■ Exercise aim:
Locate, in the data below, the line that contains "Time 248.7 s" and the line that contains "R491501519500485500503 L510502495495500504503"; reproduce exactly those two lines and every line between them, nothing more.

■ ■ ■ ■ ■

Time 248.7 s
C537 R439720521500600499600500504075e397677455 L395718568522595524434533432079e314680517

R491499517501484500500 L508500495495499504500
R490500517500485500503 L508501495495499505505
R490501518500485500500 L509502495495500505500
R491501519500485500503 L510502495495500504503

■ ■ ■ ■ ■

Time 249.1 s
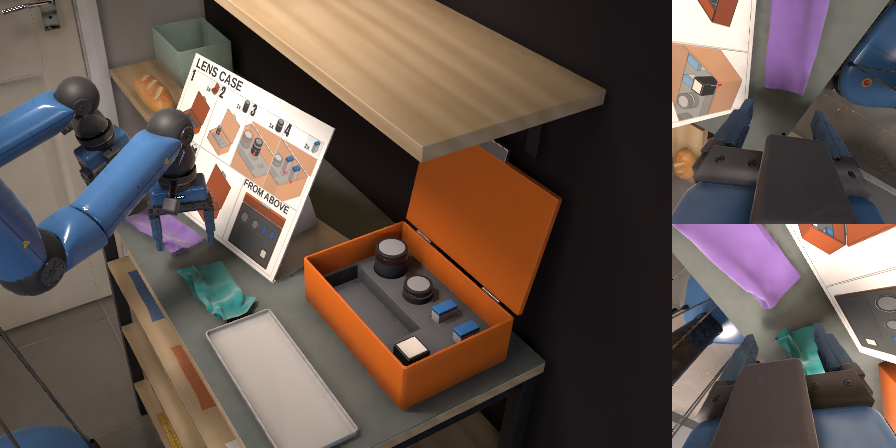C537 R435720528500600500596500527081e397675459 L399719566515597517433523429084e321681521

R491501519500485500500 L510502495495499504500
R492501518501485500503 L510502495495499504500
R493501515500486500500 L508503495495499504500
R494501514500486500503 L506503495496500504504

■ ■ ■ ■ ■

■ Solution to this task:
Time 248.7 s
C537 R439720521500600499600500504075e397677455 L395718568522595524434533432079e314680517

R491499517501484500500 L508500495495499504500
R490500517500485500503 L508501495495499505505
R490501518500485500500 L509502495495500505500
R491501519500485500503 L510502495495500504503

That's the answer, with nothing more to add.